Health workers’ rights highlight the interdependence and confluence of rights in that the right to decent and safe working conditions along with freedom of assembly, freedom from discrimination and right to due process drives the attainment of the right to health. International human rights law, in particular Article 7 of the International Covenant on Economic, Social, Cultural Rights, calls for “just and favourable” work conditions including the “right to safe working conditions”. This is further explicated in the General Comment on Right to Work, which sets out respect for workers rights as well as individual’s fundamental rights, a living wage, and respect for workers’ physical and mental integrity, as the main components of decent work. The International Labour Organizations (ILO) Decent Work Agenda encapsulates these principles into four strategic objectives which include promoting productive employment, guaranteeing rights at work, extending social protection and promoting social dialogue.

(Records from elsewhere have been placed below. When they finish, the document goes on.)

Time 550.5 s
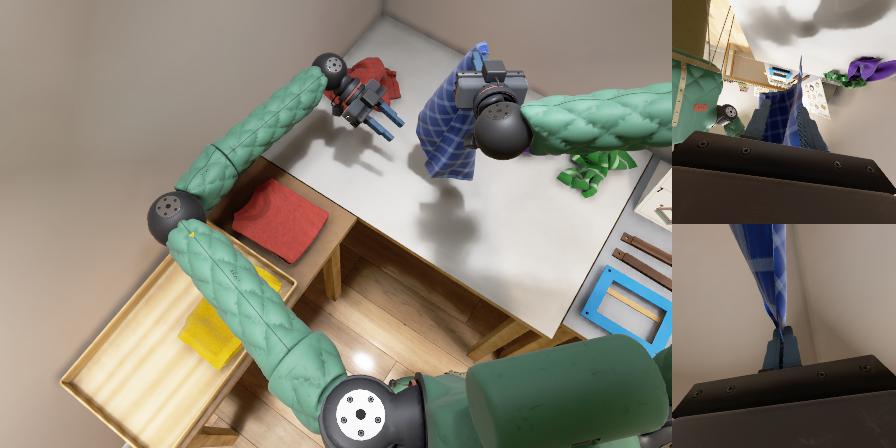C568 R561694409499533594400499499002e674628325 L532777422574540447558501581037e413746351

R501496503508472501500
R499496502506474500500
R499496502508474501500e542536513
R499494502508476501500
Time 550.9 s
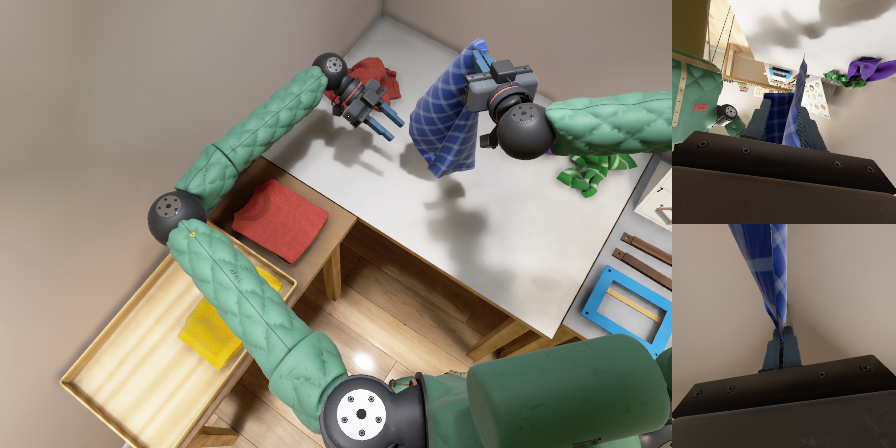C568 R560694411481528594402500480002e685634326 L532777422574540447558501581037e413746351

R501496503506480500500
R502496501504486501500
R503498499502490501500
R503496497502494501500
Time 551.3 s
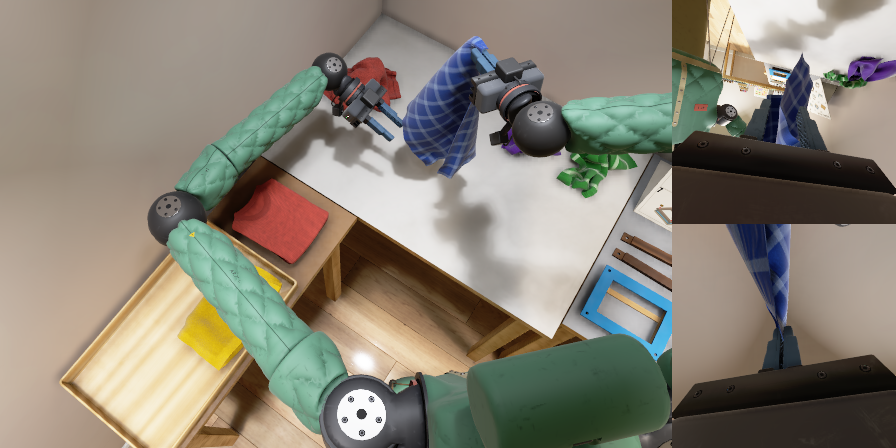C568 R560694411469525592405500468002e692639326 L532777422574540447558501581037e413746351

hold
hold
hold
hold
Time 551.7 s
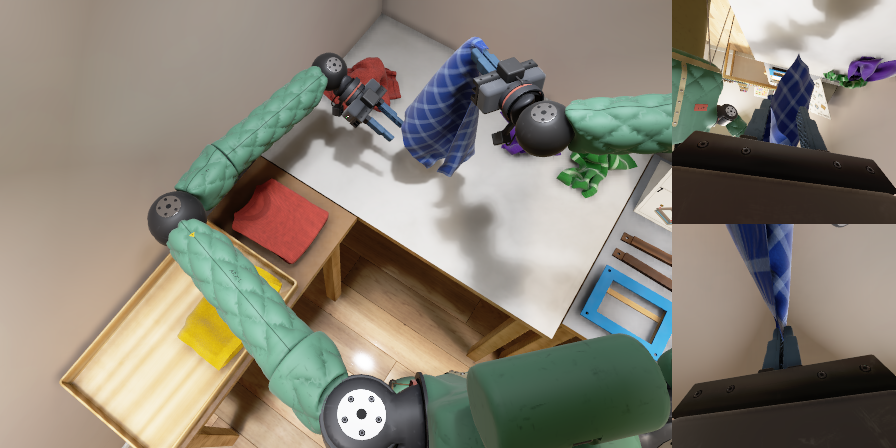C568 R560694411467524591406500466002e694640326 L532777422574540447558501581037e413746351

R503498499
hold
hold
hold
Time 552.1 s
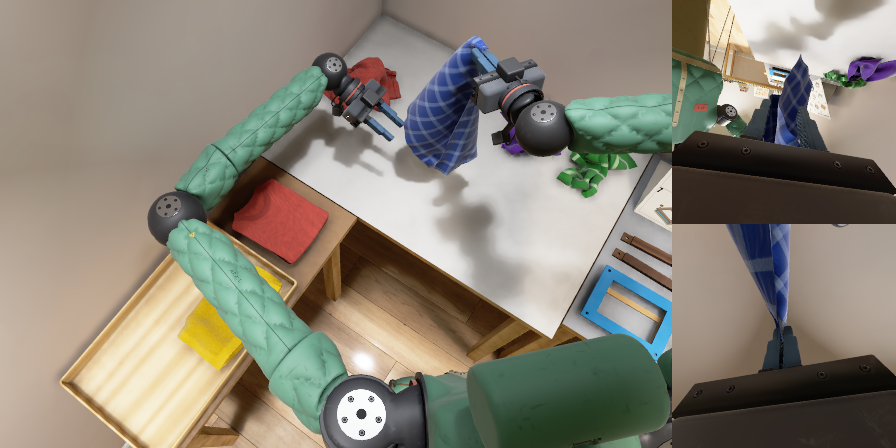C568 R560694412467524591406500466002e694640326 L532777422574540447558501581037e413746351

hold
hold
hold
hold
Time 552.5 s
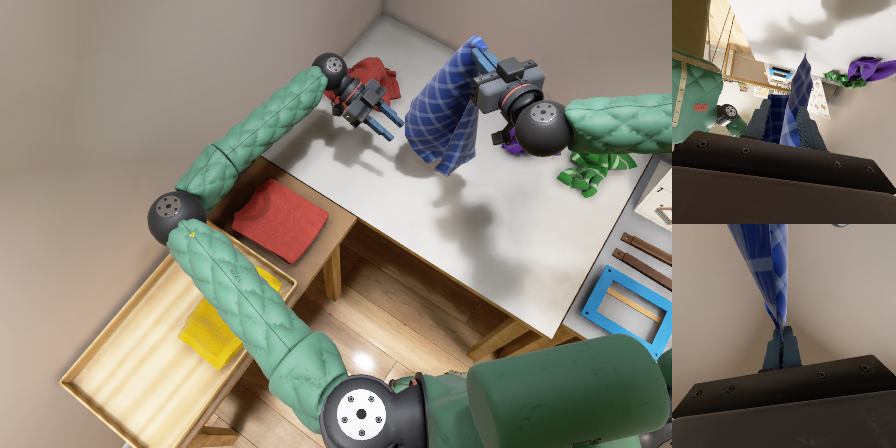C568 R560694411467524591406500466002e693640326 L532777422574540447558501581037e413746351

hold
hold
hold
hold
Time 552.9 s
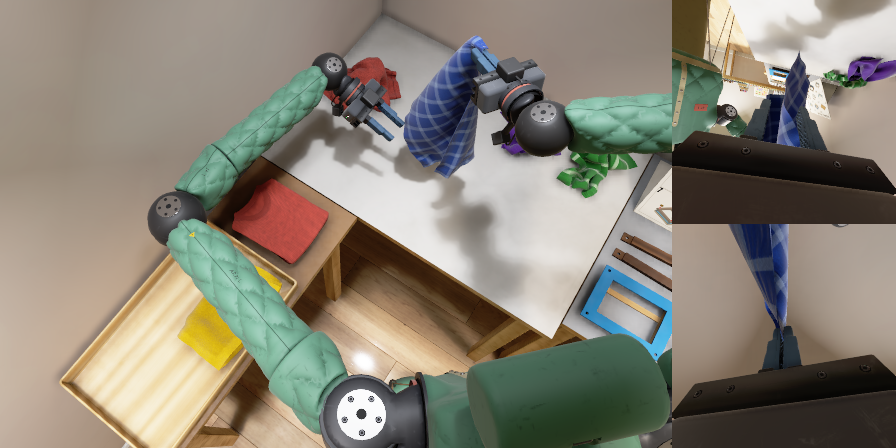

Ensuring decent work should not stop at improving recruitment, training, motivation and retention of the health workforce but be cognizant of the inherent occupational risks of being a health worker. For starters, we need to acknowledge the discrimination, sometimes culminating into abuse and violence, health workers face during the course of their employment. The UNAIDS and WHO Agenda for Zero Discrimination in Health Care statement recognizes institutional discrimination perpetuated by co-workers and employers but stops short of specifically recognizing that abuse, violence or discrimination maybe perpetuated by patients or their families as well. Many a times discrimination is related to the health worker’s gender, race, national or ethnic origin, disabilities and even health status. Also, unsafe working conditions – e.g. lack of water and sanitation, lack of retractable needles increasing the potential for needlestick and sharps injuries, lack of personal protective equipment – do not allow health workers to deliver care commensurate with their skills. Recently, attacks on health workers have escalated, further adding to already precarious work situations experienced in  humanitarian settings. Alarmingly, in some incidences, health workers have been denied access to injured persons or are forced to be complicit in mistreatment and harm. These violate established principles of medical neutrality and contravene the Geneva Conventions.

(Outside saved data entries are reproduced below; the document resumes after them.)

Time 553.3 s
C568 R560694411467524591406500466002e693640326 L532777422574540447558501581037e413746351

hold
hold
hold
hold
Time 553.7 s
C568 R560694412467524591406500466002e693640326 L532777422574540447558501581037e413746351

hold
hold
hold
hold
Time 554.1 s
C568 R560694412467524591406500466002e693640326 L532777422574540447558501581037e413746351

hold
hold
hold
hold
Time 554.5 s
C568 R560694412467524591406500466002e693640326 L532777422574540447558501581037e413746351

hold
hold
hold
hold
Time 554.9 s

Evidence shows that inadequate investment in health workforce leads to uncoordinated, piecemeal, and stopgap initiatives and solutions that may show transient positive results but does not improve patient quality of care or national health systems functioning on the long run. These structural failures become even more pronounced in resource strapped settings in low- and middle-income countries. Even, last minute influx of financial resources and logistical information cannot contain health emergencies without a robust healthcare workforce, as seen during the Ebola outbreak. Role optimization to community health workers and volunteers has been instrumental both in emergency situations and health care systems affected by brain drain, but this alone cannot sustain population health needs. Moreover, these positions are still riddled with inconsistent standards, lack of adequate legislation and regulation, exposure to occupational hazards, little or no pay, and unacknowledged and unaddressed personal repercussion including facing stigma in their own communities.

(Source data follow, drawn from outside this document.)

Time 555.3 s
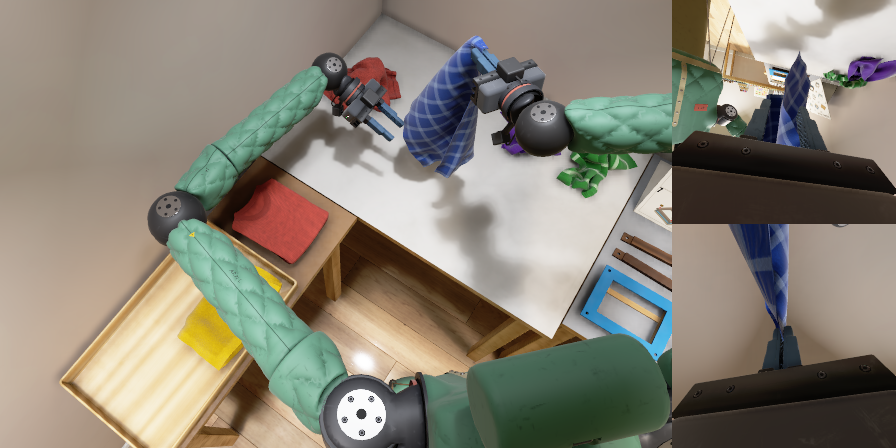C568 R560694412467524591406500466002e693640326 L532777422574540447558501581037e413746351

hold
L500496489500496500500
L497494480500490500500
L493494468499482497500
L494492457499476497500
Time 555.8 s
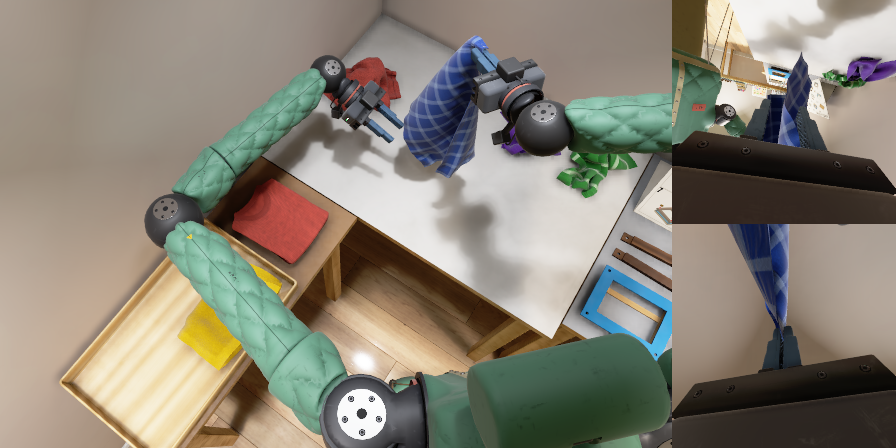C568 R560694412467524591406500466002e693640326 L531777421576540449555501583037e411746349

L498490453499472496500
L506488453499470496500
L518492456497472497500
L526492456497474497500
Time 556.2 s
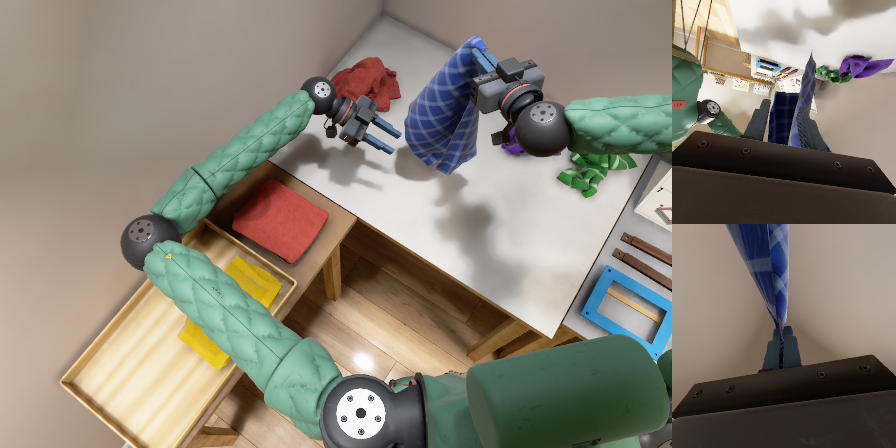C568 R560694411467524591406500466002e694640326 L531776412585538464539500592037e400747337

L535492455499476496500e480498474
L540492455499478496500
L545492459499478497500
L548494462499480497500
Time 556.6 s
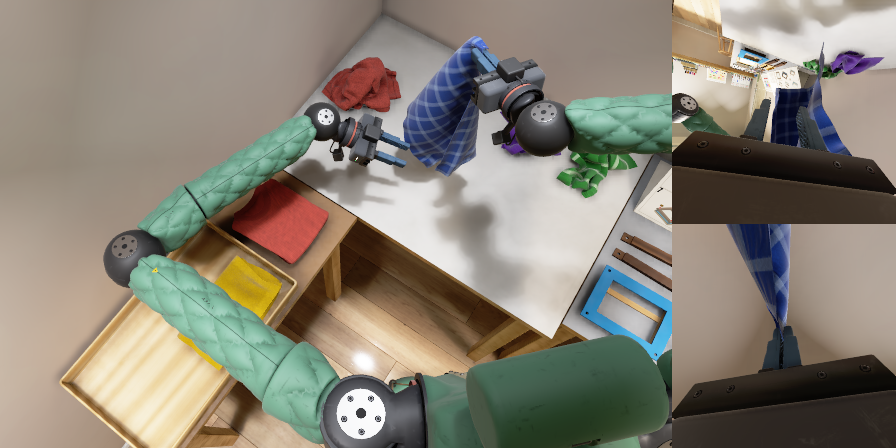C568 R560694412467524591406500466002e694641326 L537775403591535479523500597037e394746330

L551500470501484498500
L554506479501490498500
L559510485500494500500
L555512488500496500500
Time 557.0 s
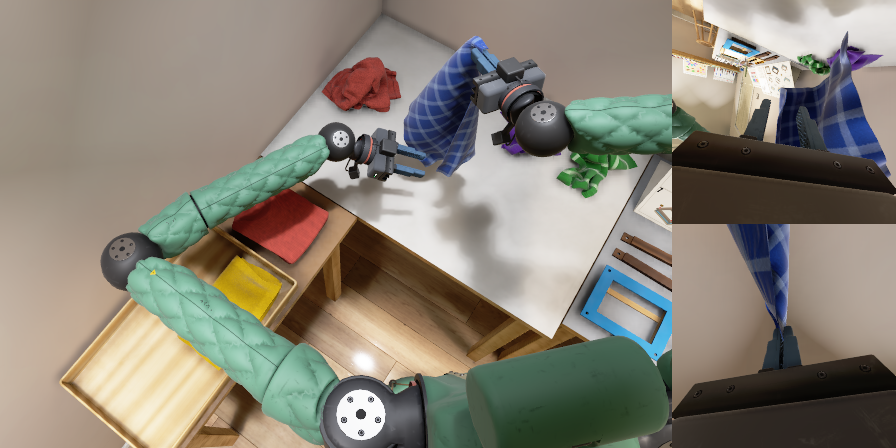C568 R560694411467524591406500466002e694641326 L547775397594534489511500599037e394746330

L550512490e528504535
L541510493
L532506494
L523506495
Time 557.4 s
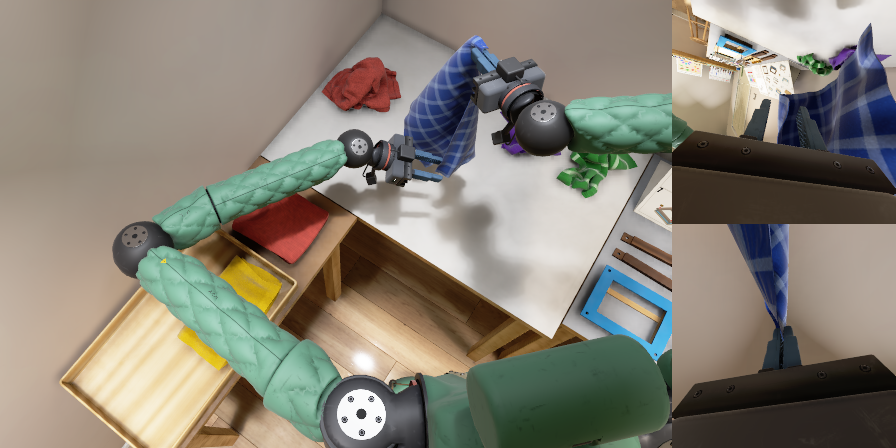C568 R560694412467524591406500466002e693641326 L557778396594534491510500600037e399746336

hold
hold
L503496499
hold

Therefore, we cannot hope to increase access to health workers or make sustained progress on the right to health without ensuring a basic minimum in safety and working conditions globally. Further, it makes a strong case for utilizing a rights-based approach to implementing the Global Strategy on Human Resources for Health: workforce 2030 and the subsequent joint WHO/ILO/OECD five-year action plan for health employment and inclusive economic growth (“Working for Health”). Besides, how can we hold health workers accountable for their responsibilities if we cannot ensure their rights.